Method We have extracted accuracy and speed ranks from independent benchmarks of different bioinformatic software tools, and evaluated whether the speed, author reputation, journal impact, recency and developer efforts are indicative of accuracy.
Results We found that software speed, author reputation, journal impact, number of citations and age are all unreliable predictors of software accuracy. This is unfortunate because citations, author and journal reputation are frequently cited reasons for selecting software tools. However, GitHub-derived records and high version numbers show that the accurate bioinformatic software tools are generally the product of many improvements over time, often from multiple developers.
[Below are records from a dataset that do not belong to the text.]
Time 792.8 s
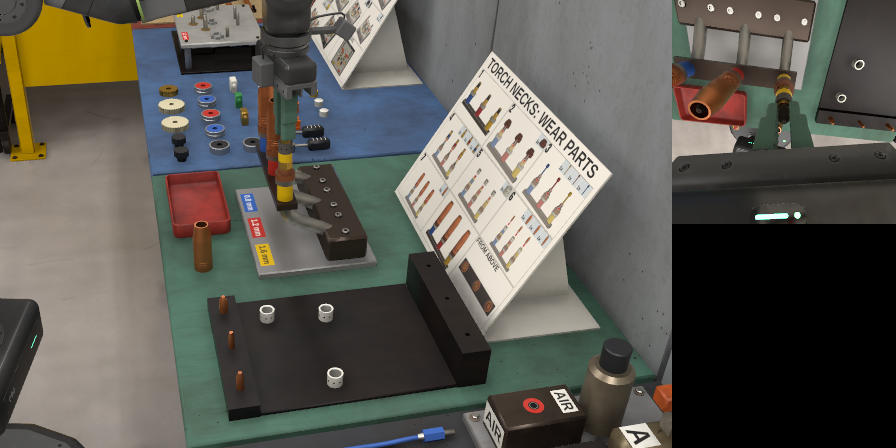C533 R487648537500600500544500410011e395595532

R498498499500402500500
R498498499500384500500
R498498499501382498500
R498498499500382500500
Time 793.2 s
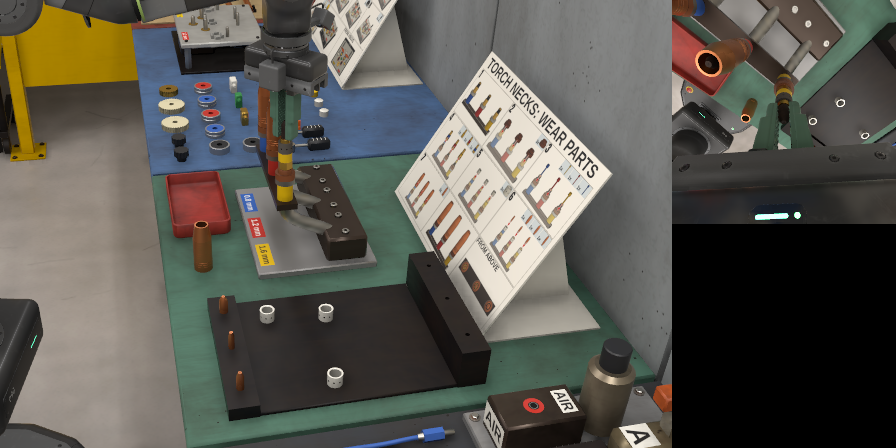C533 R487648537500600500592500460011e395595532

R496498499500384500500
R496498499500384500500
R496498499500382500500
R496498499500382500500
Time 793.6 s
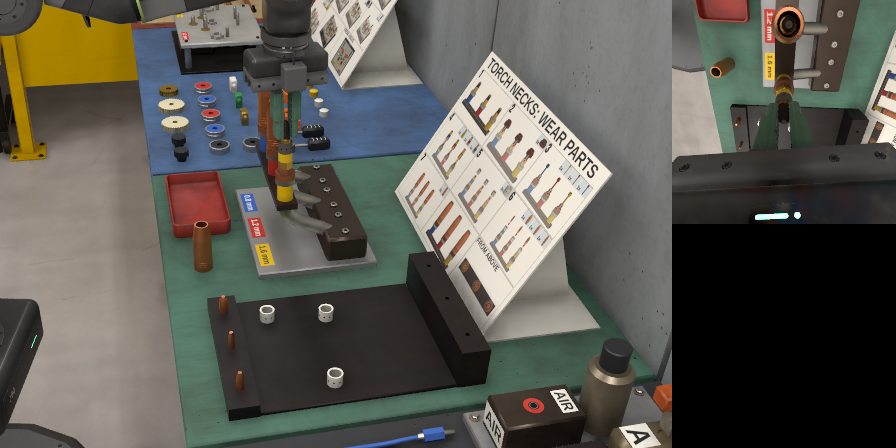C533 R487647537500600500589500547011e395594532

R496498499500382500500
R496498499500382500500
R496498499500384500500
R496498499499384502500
Discussion We also find that the field of bioinformatics has a large excess of slow and inaccurate software tools, and this is consistent across many sub-disciplines. Meanwhile, there are few tools that are middle-of-road in terms of accuracy and speed trade-offs. We hypothesise that a form of publication-bias influences the publication and development of bioinformatic software. In other words, software that is intermediate in terms of both speed and accuracy may be difficult to publish - possibly due to author, editor and reviewer practices. This leaves an unfortunate hole in the literature as the ideal tools may fall into this gap. For example, high accuracy tools are not always useful if years of CPU time are required, while high speed is not useful if the results are also inaccurate.
Competing Interest Statement
The authors have declared no competing interest.
Footnotes
We have added some additional GitHub features to the analysis, clarified a few issues and expanded the Conclusions section. We have reduced the number of extraneous figures from the Supplement too.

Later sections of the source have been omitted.